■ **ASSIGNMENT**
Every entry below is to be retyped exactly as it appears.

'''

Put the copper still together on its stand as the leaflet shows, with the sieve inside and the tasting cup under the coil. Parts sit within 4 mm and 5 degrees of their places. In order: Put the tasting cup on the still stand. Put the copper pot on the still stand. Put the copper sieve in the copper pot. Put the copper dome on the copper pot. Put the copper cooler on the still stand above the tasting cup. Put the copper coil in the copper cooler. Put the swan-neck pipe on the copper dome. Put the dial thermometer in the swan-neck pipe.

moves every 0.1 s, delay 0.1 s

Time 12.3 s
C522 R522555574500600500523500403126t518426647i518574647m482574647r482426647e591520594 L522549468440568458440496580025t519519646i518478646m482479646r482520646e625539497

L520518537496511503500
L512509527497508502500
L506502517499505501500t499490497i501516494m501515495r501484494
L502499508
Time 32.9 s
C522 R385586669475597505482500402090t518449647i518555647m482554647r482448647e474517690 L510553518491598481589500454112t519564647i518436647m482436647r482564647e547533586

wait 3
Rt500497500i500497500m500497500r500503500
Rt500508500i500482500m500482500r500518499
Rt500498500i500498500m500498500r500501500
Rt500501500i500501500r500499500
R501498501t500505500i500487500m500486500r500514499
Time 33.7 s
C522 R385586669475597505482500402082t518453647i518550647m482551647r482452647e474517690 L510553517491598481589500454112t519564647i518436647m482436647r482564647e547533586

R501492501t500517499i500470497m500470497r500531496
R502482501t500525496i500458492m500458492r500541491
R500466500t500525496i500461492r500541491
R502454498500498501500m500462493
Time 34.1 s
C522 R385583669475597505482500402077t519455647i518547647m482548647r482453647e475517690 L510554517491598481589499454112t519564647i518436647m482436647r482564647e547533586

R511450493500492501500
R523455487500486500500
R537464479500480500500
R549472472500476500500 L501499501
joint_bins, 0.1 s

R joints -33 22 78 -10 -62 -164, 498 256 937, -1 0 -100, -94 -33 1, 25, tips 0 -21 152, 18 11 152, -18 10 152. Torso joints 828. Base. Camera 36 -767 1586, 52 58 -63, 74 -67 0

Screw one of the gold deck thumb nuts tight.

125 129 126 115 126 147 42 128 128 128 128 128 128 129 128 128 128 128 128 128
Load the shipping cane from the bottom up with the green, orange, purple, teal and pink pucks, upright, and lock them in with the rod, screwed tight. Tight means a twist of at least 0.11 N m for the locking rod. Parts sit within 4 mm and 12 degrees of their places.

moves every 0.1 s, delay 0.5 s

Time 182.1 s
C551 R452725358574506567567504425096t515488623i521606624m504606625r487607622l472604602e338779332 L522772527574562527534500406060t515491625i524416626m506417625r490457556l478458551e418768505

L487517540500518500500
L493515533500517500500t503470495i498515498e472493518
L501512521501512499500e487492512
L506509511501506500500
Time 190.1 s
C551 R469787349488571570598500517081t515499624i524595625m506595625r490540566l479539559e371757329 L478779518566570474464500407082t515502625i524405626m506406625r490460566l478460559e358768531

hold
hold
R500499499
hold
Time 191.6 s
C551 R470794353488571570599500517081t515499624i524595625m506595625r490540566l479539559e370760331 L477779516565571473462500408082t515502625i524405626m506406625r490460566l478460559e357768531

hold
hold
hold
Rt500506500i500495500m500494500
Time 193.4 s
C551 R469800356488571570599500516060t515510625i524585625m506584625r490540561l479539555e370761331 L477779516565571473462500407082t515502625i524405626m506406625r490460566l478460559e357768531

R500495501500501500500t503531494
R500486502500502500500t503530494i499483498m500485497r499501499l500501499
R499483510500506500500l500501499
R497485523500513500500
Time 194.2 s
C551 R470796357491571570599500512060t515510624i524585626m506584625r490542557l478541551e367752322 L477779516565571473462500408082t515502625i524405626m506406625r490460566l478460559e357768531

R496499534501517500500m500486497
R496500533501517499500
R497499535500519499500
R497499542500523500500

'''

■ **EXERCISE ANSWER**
Put the copper still together on its stand as the leaflet shows, with the sieve inside and the tasting cup under the coil. Parts sit within 4 mm and 5 degrees of their places. In order: Put the tasting cup on the still stand. Put the copper pot on the still stand. Put the copper sieve in the copper pot. Put the copper dome on the copper pot. Put the copper cooler on the still stand above the tasting cup. Put the copper coil in the copper cooler. Put the swan-neck pipe on the copper dome. Put the dial thermometer in the swan-neck pipe.

moves every 0.1 s, delay 0.1 s

Time 12.3 s
C522 R522555574500600500523500403126t518426647i518574647m482574647r482426647e591520594 L522549468440568458440496580025t519519646i518478646m482479646r482520646e625539497

L520518537496511503500
L512509527497508502500
L506502517499505501500t499490497i501516494m501515495r501484494
L502499508
Time 32.9 s
C522 R385586669475597505482500402090t518449647i518555647m482554647r482448647e474517690 L510553518491598481589500454112t519564647i518436647m482436647r482564647e547533586

wait 3
Rt500497500i500497500m500497500r500503500
Rt500508500i500482500m500482500r500518499
Rt500498500i500498500m500498500r500501500
Rt500501500i500501500r500499500
R501498501t500505500i500487500m500486500r500514499
Time 33.7 s
C522 R385586669475597505482500402082t518453647i518550647m482551647r482452647e474517690 L510553517491598481589500454112t519564647i518436647m482436647r482564647e547533586

R501492501t500517499i500470497m500470497r500531496
R502482501t500525496i500458492m500458492r500541491
R500466500t500525496i500461492r500541491
R502454498500498501500m500462493
Time 34.1 s
C522 R385583669475597505482500402077t519455647i518547647m482548647r482453647e475517690 L510554517491598481589499454112t519564647i518436647m482436647r482564647e547533586

R511450493500492501500
R523455487500486500500
R537464479500480500500
R549472472500476500500 L501499501
joint_bins, 0.1 s

R joints -33 22 78 -10 -62 -164, 498 256 937, -1 0 -100, -94 -33 1, 25, tips 0 -21 152, 18 11 152, -18 10 152. Torso joints 828. Base. Camera 36 -767 1586, 52 58 -63, 74 -67 0

Screw one of the gold deck thumb nuts tight.

125 129 126 115 126 147 42 128 128 128 128 128 128 129 128 128 128 128 128 128
Load the shipping cane from the bottom up with the green, orange, purple, teal and pink pucks, upright, and lock them in with the rod, screwed tight. Tight means a twist of at least 0.11 N m for the locking rod. Parts sit within 4 mm and 12 degrees of their places.

moves every 0.1 s, delay 0.5 s

Time 182.1 s
C551 R452725358574506567567504425096t515488623i521606624m504606625r487607622l472604602e338779332 L522772527574562527534500406060t515491625i524416626m506417625r490457556l478458551e418768505

L487517540500518500500
L493515533500517500500t503470495i498515498e472493518
L501512521501512499500e487492512
L506509511501506500500
Time 190.1 s
C551 R469787349488571570598500517081t515499624i524595625m506595625r490540566l479539559e371757329 L478779518566570474464500407082t515502625i524405626m506406625r490460566l478460559e358768531

hold
hold
R500499499
hold
Time 191.6 s
C551 R470794353488571570599500517081t515499624i524595625m506595625r490540566l479539559e370760331 L477779516565571473462500408082t515502625i524405626m506406625r490460566l478460559e357768531

hold
hold
hold
Rt500506500i500495500m500494500
Time 193.4 s
C551 R469800356488571570599500516060t515510625i524585625m506584625r490540561l479539555e370761331 L477779516565571473462500407082t515502625i524405626m506406625r490460566l478460559e357768531

R500495501500501500500t503531494
R500486502500502500500t503530494i499483498m500485497r499501499l500501499
R499483510500506500500l500501499
R497485523500513500500
Time 194.2 s
C551 R470796357491571570599500512060t515510624i524585626m506584625r490542557l478541551e367752322 L477779516565571473462500408082t515502625i524405626m506406625r490460566l478460559e357768531

R496499534501517500500m500486497
R496500533501517499500
R497499535500519499500
R497499542500523500500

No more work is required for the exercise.